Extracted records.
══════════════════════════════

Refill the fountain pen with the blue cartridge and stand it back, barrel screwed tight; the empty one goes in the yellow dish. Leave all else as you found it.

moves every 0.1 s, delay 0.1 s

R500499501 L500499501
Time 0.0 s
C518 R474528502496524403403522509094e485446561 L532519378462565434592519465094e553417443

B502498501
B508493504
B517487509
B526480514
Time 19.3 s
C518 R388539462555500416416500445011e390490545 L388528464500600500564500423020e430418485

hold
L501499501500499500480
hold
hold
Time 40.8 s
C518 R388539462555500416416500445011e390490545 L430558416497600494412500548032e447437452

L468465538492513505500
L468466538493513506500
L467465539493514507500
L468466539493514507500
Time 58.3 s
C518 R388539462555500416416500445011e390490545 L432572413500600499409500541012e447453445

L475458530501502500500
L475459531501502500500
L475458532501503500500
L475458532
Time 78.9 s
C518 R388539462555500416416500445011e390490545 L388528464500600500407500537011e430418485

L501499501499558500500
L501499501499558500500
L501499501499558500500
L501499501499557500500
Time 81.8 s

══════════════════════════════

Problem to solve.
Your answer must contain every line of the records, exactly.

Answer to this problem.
Refill the fountain pen with the blue cartridge and stand it back, barrel screwed tight; the empty one goes in the yellow dish. Leave all else as you found it.

moves every 0.1 s, delay 0.1 s

R500499501 L500499501
Time 0.0 s
C518 R474528502496524403403522509094e485446561 L532519378462565434592519465094e553417443

B502498501
B508493504
B517487509
B526480514
Time 19.3 s
C518 R388539462555500416416500445011e390490545 L388528464500600500564500423020e430418485

hold
L501499501500499500480
hold
hold
Time 40.8 s
C518 R388539462555500416416500445011e390490545 L430558416497600494412500548032e447437452

L468465538492513505500
L468466538493513506500
L467465539493514507500
L468466539493514507500
Time 58.3 s
C518 R388539462555500416416500445011e390490545 L432572413500600499409500541012e447453445

L475458530501502500500
L475459531501502500500
L475458532501503500500
L475458532
Time 78.9 s
C518 R388539462555500416416500445011e390490545 L388528464500600500407500537011e430418485

L501499501499558500500
L501499501499558500500
L501499501499558500500
L501499501499557500500
Time 81.8 s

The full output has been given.